The following day we drove out to the Wine Country to see if it was at all possible to go on a Wine Tasting Tour of the vineyards. My family felt that it was completely plausible for these wineries to hand out free bottles of wine to anyone who happened to stumble upon their grounds. Moreover, they had planned to find this one particular vineyard whose name escapes me now. At any rate, we set off to find the wineries and to go on a tour. Hours and hours of driving produced no sign of that particular vineyard; yet, it did provide a fine tour of the countryside. Sure, I was in throes of boredom sitting there in that car looking for a vineyard that was starting to seem non-existent. But the countryside was beautiful. It was green and lush, and the plains of the valley rose and descended in hills and expanses. Now that I’m sitting here typing up this description of the countryside, I’ve come to wish that I had brought a camera of my own to take pictures of the land. Finally, after a time, they decided to stop at the Beringer winery and take their tour.

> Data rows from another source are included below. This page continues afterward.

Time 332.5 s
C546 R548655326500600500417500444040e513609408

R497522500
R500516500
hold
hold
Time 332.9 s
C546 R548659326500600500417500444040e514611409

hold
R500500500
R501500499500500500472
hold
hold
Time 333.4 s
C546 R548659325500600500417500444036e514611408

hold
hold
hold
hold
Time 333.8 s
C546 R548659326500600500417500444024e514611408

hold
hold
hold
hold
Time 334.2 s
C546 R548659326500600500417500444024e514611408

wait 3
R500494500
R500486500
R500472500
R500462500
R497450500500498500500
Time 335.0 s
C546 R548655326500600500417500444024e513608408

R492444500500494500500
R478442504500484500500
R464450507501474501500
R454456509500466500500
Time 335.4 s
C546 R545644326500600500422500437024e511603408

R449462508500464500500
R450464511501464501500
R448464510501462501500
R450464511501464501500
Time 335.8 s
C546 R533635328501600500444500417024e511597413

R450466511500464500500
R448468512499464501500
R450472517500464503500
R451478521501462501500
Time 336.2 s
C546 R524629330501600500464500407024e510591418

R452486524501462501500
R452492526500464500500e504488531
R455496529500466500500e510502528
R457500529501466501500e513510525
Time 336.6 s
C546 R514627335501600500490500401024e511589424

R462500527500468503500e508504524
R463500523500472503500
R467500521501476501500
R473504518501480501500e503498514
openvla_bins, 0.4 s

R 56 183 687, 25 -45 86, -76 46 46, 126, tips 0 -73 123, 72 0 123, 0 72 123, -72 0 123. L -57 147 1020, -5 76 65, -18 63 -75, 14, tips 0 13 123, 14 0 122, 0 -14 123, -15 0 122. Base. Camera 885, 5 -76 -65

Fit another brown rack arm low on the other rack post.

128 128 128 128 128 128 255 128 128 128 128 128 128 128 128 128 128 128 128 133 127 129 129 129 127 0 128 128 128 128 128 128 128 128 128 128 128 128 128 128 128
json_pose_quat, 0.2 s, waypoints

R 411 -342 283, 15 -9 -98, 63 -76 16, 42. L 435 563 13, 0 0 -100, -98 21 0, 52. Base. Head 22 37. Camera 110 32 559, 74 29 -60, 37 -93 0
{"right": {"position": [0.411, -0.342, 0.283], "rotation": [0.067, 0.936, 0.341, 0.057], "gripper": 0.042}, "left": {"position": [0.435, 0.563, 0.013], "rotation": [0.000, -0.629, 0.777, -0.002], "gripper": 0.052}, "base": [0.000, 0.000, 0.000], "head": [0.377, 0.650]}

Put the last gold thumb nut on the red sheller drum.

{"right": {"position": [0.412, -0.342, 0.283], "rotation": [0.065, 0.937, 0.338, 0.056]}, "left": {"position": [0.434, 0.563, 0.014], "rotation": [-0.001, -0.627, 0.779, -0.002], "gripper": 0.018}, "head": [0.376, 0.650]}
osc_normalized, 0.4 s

When we got out at the Beringer Vineyard I couldn’t help but be reminded of Willy Wonka and the Chocolate Factory. I suppose the best word to describe the winery is “whimsical”. It had such a surreal personality. It was like the winery was slightly stationed in the real world and slightly in the bizarre. Some of the more fantastic elements included winding cobblestone paths that led into twisting stairs and large looming wooden doors that opened up into barrel-laden rooms. I kept looking around to see if I could find any surly Oompa Loompas stumbling around. Sadly, I only found half-hearted employees. Also disappointing was missing the final tour of the day. We had spent so long driving around looking for this unknown vineyard that we missed the other vineyard’s tours. Still, my dad decided to get some wine while he was there, and we found a good Mexican restaurant on the way back. So…it wasn’t an utter loss.